“长官,留下来所有人都要战死,活着的人才能回去重整旗鼓。”
“若是此刻逞强硬拼,我们会彻底消亡,再也没有翻盘的资本。”
.......。
周遭活着的军官一个个的都是面带惶恐,所有人都清楚死守的结局,纷纷的低声附和,期盼抓紧最后的缺口撤离。
枪炮声越来越近,革命军的喊杀声也是愈发的清晰可闻起来,流弹不断在周边呼啸飞过,再不动身。
阿尔多环顾四周残破的阵地,听着耳边不断响起的劝诫,又望着四面八方的身影,他的指节死死收紧,他的胸膛剧烈起伏,满心憋屈、愤恨、无奈交织缠绕。

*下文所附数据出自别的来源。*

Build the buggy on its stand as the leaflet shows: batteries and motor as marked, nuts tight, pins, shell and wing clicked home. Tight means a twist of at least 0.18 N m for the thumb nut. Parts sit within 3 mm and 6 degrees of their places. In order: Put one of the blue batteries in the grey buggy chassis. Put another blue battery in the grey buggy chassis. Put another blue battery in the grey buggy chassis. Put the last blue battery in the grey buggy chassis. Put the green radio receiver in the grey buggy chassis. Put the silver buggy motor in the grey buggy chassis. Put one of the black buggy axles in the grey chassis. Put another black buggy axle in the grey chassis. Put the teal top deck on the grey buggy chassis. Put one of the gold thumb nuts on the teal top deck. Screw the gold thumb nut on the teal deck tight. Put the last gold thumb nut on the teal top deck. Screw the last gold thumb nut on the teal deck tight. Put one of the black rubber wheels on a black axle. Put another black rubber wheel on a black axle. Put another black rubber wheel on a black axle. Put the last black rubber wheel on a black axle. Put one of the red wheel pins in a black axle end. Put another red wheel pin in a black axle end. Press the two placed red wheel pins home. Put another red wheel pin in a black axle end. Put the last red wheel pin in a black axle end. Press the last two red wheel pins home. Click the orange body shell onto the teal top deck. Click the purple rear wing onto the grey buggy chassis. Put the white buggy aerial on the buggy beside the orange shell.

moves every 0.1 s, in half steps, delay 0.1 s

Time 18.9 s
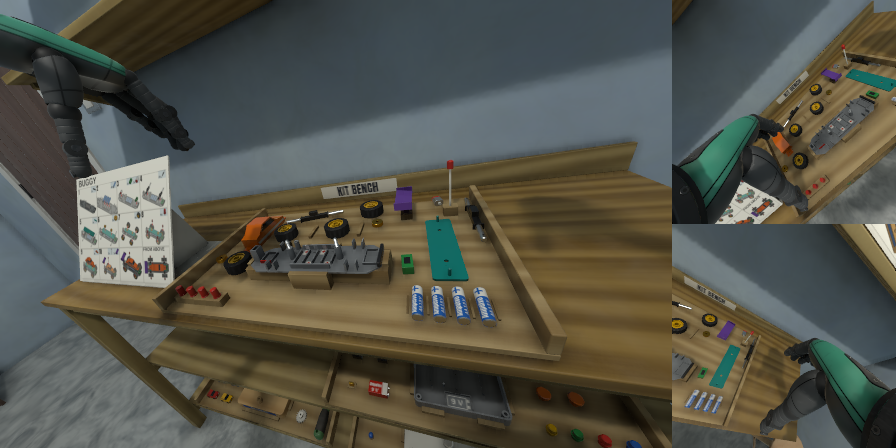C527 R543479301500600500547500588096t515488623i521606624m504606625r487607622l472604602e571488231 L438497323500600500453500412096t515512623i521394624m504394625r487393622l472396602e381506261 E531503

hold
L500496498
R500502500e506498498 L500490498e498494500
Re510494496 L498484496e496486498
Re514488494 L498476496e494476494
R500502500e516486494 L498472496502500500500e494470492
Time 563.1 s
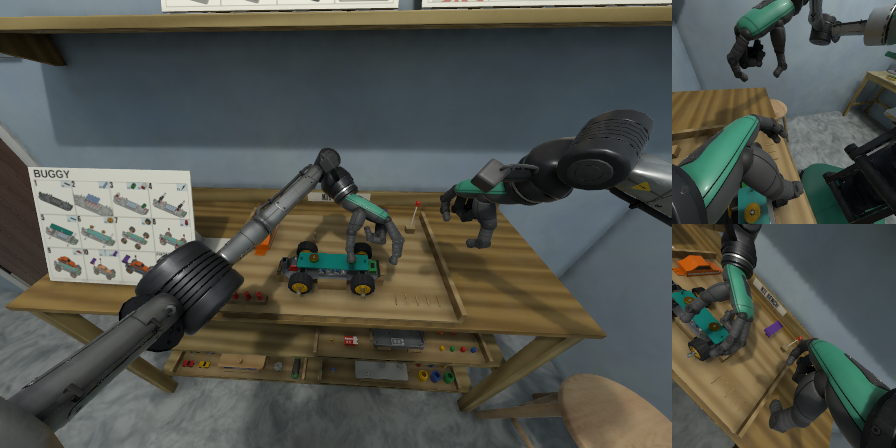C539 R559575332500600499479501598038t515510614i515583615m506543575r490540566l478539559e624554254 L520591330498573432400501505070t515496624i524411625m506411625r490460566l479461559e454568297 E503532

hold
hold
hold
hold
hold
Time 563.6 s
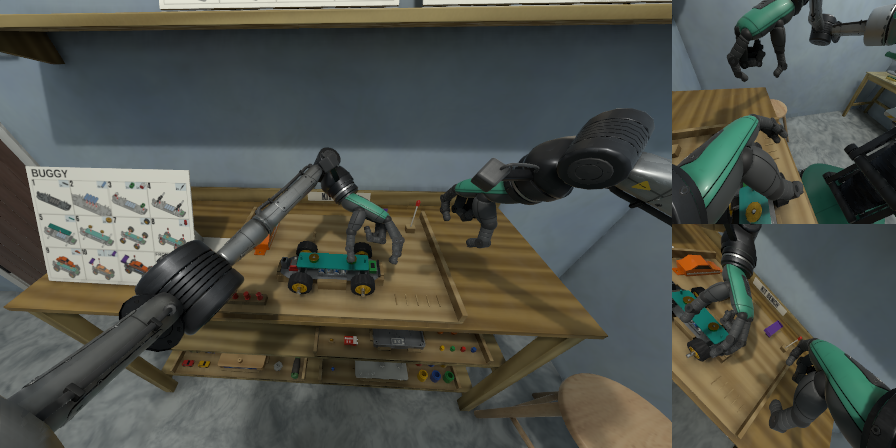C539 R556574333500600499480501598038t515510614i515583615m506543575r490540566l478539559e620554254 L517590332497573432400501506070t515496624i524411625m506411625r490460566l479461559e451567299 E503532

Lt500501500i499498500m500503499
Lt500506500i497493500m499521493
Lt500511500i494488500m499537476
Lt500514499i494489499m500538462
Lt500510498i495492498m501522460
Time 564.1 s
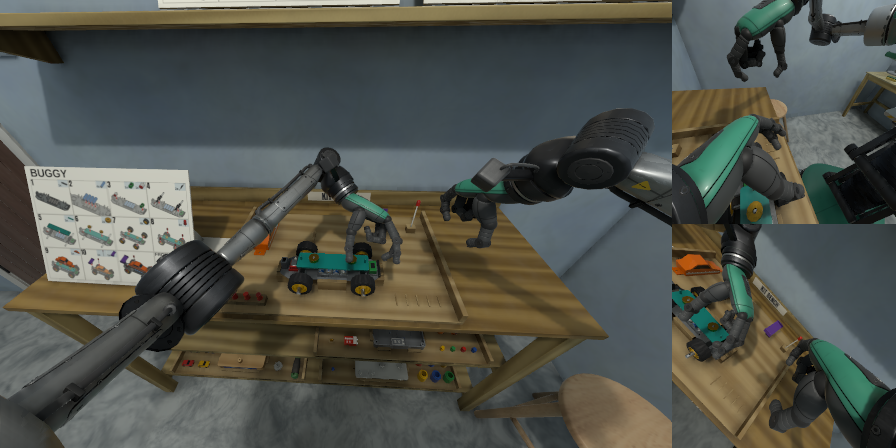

他看向了那些重伤员,又看向身边伤痕累累的残兵,万般不甘堵在喉头,却清楚眼下没有第二种选择,长久的沉默过后,他猛的闭上双眼,再度睁开时满眼猩红,咬牙下达撤退命令:“传令下去,所有尚能作战的部队立刻集合,全员向后撤全速突围。”
“那些伤员怎么办?”一人看向阿尔多询问道。
阿尔多没有开口,只见一军官开口说道:“伤员我们实在无力带走,荒郊野外带着伤员,尤其是重伤员只会拖累全队,眼下只能忍痛舍弃伤员,带着尚有战力的士兵,在炮击间隙,向后突围,留得人手在,未来才有机会卷土重来。”
“是呀,我们不能因为一些伤员,把所有的部队,都搭进去。”
“就是,要是带上伤员,叛军追上来,我们一个也别想跑掉。”
附和的声音,持续的响起。
“那难道,就把伤员留在这儿,要是他们落在叛军的手中......。”又是一声声音响起。
“好了。”阿尔多打断那声音。
“重伤伤员就地安置,我们.....,带不走了。”
“是我们对不起他们,可要是带上他们,我们都得.......。”
阿尔多的声音愈发的发颤起来,他满心都是不甘,却不得不认清残酷现实。
很快,命令就这样,逐层传递了下去。
残存能战斗,能联系上的士兵快速的收拢了起来,他们直接舍弃了全部的重型装备,只携带随身轻武器。
众人恋恋不舍回望躺满伤员的战壕,在密集枪声的逼迫下不敢多做停留,弯腰低头向着后方狂奔的逃窜起来,最终大部分从炮火间隙逃了出去,但也有一些被留在了封锁的炮火中。